Публика продолжала кричать «бис», но конферансье объявил,
что сейчас выйдут две одаренные исполнительницы танца «хула», прибывшие прямо с
острова Оаху. Зазвучала мелодия укулеле, и огни снова потухли. Смуглые девушки,
весьма в теле, в травяных юбочках, быстро выбежали на освещенную прожекторами
площадку, чтобы начать демонстрировать свои способности, привлекательные для
любой мужской аудитории в любом конце света. После окончания второго танца
«хула» обе гавайки настолько завладели вниманием публики, что никто не обратил
внимания на Шери Чи-Чи, одетую теперь в костюм из клетчатой ткани, выглядевшей
почти как твид, когда она плавно подплыла к столику Мейсона.
Мейсон поднялся.
– Садитесь, пожалуйста, – предложил он.
– Спасибо. Мэтр передал мне вашу записку.
– Меня зовут Мейсон. А это мисс Стрит, моя секретарша.

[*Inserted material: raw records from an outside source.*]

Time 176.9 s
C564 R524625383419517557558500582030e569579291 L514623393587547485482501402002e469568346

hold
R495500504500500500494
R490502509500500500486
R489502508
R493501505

Девушка улыбнулась Делле и обратилась к Мейсону:
– Вы тот самый человек, который поместил объявление в газете
в Эль-Сентро?
– Да.
– Вы уже встречались с мистером Каллендером?
– Мы виделись.
– О-о, – только и вымолвила она.
– Хотите чего-нибудь выпить? – спросил Мейсон.

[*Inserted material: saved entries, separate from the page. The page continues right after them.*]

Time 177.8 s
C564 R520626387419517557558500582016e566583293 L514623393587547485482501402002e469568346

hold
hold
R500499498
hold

Она кивнула. Официант, внимательно наблюдавший за ней,
быстро подскочил к столику.
– Как обычно, Гарри, – бросила она.
Официант вопросительно взглянул на Перри Мейсона и Деллу
Стрит.
– У нас пока есть, – сказал Мейсон.
Официант беззвучно растворился в голубом мареве табачного
дыма, висевшем над столиками.
– Вы здесь давно работаете? – начал разговор Мейсон.
– Не очень.
– Вам здесь нравится?
– Угу.
– Такое ощущение, что вы довольно хорошо знаете официанта.
Она засмеялась:
– Мы здесь все в одной упряжке. В этой работе есть что-то
такое, что заставляет всех очень быстро знакомиться и потом оставаться
друзьями. – Ее глаза стали задумчивыми, и она продолжила: – Когда все время
путешествуешь, то все, с кем встречаешься на этой работе, становятся твоими
друзьями. Настоящими друзьями.
– На какой высоте расположен этот городишко? – спросил
Мейсон.
– Примерно пять тысяч пятьсот футов. А мы где-то на высоте
пяти тысяч двухсот восьмидесяти футов.
– Климат весьма отличается от Империал-Вэлли.
– Да, вы уже заметили?
– Итак, – рассмеявшись, приступил Мейсон, – будете
интересоваться своей собственностью?
– Моей лошадью?
– Конечно, – заметил Мейсон, – как держатель собственности,
я должен занести ее в весьма неопределенную категорию личной собственности,
пока вы ее не опознаете.
– Но она моя.
– Все, что вы должны сделать, это опознать ее.
– Гнедая лошадь. Немного выше, чем они обычно бывают. Очень
красиво перебирает ногами. Стройный корпус, горячая, но не слишком. Седло
сделал Билл Уайатт из Остина, штат Техас.
– Что-нибудь еще?
– Ах да, еще при лошади было индейское одеяло и стеганая
подушка.
– У вас эта лошадь давно? – спросил Мейсон.
– Два или три месяца.
– На лбу у нее белая отметина?
– Правильно.
Мейсон улыбнулся и подытожил:
– Нет, я не видел этой лошади.
Она нахмурилась, на лице отразилось раздражение.
– Не дурите.
– Говорю вам, я не видел лошади.
– Да нет же, вы видели. Вы даже знаете все ее приметы. Вы
знаете об отметине на лбу и о том, что правая задняя нога белая.